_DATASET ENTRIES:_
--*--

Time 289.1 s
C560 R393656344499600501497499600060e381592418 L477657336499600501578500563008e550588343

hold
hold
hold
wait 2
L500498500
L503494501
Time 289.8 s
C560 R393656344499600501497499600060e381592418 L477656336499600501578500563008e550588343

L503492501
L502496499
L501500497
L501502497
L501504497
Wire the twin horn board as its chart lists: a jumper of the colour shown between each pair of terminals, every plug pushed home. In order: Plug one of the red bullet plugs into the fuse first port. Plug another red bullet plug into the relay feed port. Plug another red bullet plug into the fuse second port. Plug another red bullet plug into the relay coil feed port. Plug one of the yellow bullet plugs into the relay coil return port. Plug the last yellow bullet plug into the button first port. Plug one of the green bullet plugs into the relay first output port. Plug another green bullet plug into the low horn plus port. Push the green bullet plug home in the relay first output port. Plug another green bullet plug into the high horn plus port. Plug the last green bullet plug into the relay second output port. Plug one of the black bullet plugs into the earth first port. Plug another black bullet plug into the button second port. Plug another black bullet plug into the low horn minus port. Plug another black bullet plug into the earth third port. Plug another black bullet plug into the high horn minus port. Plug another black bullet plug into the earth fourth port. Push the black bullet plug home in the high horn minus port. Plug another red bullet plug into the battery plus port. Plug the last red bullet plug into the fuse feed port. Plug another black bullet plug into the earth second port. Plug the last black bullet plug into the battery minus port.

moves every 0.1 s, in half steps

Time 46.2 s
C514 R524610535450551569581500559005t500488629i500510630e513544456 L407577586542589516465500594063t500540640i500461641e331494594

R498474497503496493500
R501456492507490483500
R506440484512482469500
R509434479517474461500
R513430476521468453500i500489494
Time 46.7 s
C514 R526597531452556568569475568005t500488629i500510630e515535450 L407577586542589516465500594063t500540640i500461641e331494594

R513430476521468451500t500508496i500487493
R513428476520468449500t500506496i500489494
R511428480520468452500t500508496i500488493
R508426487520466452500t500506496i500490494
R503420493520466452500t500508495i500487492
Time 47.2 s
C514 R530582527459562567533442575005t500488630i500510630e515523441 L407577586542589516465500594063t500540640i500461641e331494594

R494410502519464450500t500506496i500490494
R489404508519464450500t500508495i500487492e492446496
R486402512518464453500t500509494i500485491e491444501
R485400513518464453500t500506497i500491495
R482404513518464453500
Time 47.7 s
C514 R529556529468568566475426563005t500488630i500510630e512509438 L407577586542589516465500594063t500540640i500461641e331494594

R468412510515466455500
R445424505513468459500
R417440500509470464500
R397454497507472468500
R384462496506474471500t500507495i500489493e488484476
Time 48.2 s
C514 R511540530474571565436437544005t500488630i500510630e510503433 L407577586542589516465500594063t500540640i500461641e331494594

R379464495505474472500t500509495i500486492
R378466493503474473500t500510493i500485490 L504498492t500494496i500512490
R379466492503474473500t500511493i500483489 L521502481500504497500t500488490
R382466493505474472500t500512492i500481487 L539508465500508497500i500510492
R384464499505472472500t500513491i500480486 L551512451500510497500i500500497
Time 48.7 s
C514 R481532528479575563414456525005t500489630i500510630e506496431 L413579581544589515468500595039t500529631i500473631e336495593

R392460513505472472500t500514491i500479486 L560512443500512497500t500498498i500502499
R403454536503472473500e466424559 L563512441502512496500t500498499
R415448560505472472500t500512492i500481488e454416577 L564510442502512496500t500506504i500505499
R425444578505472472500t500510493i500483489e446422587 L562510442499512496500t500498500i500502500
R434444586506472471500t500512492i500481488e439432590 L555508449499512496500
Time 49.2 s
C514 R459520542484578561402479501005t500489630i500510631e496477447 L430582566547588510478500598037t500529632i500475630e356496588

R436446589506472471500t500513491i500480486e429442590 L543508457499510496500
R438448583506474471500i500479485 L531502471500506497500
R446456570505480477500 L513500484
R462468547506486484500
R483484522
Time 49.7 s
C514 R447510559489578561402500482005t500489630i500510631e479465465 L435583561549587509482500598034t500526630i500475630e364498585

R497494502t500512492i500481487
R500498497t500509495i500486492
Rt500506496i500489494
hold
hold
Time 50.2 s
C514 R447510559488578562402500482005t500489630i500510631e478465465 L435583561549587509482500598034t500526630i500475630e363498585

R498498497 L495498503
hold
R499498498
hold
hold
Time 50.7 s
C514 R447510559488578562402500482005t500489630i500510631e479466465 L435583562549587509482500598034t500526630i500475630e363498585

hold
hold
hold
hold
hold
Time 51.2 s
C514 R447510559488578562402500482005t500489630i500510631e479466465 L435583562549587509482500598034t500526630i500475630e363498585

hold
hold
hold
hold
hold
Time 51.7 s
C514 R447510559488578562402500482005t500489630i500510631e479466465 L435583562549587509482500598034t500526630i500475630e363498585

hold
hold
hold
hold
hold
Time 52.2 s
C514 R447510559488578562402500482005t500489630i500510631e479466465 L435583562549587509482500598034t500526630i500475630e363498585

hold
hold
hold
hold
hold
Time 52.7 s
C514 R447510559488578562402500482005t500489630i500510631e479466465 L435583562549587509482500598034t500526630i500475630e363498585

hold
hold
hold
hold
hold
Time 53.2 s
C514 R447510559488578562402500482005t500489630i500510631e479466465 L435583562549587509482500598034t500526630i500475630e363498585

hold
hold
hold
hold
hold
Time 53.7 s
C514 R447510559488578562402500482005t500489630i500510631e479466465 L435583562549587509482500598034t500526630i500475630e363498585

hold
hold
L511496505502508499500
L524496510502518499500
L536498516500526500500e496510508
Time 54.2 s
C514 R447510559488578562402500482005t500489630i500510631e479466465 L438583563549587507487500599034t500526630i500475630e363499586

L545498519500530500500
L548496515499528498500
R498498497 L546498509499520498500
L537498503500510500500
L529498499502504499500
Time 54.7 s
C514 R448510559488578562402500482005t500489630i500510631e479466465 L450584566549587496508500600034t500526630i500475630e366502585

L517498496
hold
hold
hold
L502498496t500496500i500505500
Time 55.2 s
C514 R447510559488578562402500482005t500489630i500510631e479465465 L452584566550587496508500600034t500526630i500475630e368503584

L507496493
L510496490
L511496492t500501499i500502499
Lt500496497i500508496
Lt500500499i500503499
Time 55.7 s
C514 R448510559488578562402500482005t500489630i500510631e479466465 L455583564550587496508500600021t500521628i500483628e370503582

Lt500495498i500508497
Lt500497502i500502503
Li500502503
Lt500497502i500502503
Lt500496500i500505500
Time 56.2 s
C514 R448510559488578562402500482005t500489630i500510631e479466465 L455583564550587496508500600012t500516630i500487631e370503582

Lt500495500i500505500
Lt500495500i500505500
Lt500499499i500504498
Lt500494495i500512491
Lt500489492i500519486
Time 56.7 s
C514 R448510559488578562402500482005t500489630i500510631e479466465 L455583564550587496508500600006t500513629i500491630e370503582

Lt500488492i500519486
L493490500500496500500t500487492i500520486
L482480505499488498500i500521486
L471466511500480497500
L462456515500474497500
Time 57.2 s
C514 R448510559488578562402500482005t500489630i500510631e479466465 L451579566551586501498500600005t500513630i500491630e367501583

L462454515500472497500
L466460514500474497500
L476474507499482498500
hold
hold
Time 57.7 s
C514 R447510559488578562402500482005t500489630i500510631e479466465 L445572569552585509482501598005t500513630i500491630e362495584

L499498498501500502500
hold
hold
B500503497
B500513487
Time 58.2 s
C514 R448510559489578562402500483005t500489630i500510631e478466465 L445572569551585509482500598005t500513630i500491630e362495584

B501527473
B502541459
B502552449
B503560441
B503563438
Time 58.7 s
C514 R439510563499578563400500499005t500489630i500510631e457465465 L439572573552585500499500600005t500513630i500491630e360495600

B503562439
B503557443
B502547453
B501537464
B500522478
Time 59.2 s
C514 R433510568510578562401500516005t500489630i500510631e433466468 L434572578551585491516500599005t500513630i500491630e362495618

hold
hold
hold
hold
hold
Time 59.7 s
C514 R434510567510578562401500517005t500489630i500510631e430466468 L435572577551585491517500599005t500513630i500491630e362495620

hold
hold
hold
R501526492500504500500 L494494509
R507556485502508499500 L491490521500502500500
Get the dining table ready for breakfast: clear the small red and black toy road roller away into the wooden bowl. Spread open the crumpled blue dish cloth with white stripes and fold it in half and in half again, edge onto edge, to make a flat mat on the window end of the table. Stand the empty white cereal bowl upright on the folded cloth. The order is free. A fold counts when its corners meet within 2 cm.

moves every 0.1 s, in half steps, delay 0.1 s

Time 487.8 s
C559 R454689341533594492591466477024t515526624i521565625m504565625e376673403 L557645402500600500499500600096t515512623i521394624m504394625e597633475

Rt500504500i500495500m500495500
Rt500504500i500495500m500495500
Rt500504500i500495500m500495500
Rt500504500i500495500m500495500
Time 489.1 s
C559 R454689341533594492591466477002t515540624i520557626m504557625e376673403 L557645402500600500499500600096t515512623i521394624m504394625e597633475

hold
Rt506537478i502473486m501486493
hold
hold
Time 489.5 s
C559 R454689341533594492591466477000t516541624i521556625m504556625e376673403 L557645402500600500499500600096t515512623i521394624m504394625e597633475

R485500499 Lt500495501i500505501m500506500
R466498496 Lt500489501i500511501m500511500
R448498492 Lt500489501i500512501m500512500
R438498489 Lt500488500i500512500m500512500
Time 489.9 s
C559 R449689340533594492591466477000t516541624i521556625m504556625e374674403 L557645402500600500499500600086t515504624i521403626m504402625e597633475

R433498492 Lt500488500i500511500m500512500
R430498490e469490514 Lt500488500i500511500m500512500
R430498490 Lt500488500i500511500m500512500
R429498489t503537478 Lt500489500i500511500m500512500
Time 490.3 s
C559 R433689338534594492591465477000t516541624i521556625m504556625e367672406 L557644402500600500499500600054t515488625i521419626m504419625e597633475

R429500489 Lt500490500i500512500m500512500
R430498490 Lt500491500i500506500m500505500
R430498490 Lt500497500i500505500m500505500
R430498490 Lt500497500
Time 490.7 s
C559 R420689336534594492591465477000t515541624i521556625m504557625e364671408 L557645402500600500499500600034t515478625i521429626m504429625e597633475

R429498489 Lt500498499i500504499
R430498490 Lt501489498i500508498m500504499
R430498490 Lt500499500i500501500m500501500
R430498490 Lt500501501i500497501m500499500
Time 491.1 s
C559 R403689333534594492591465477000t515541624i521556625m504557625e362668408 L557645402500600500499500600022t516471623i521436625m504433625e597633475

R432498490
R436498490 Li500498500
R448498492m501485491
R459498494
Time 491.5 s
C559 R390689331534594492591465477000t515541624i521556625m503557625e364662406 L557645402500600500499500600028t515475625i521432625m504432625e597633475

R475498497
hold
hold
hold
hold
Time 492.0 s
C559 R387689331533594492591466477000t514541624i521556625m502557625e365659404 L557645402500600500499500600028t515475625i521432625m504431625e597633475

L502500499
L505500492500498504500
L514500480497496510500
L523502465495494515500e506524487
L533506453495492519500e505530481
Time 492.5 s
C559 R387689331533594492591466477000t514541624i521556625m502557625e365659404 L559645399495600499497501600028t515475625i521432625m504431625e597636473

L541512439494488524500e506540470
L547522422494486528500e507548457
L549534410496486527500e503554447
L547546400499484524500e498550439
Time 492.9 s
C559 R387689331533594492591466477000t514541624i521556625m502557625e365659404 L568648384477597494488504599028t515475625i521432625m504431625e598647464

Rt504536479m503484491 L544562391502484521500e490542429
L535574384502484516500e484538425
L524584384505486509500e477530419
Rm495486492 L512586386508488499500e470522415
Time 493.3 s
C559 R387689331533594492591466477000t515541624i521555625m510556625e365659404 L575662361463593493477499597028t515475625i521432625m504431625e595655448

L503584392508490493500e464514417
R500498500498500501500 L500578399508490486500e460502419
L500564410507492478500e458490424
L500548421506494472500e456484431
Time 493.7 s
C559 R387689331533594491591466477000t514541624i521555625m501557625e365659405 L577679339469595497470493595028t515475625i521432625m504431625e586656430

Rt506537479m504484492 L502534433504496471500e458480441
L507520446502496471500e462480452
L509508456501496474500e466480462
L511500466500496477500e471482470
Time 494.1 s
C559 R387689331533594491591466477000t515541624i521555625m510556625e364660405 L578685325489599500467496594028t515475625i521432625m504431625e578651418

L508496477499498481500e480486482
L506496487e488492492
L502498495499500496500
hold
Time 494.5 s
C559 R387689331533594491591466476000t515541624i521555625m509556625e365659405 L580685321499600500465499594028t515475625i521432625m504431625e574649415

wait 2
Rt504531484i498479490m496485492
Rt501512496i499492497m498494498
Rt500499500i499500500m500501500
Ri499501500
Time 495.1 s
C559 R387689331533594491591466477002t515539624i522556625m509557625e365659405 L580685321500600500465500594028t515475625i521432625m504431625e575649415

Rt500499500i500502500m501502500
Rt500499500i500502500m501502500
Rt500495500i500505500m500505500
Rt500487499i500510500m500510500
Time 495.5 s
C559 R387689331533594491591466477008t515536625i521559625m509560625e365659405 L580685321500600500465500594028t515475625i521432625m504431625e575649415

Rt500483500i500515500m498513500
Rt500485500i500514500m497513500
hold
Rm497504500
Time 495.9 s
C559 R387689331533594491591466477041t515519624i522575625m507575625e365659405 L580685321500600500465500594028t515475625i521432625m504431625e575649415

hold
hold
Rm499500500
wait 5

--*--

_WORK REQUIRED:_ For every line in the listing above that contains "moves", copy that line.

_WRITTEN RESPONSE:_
moves every 0.1 s, in half steps
moves every 0.1 s, in half steps, delay 0.1 s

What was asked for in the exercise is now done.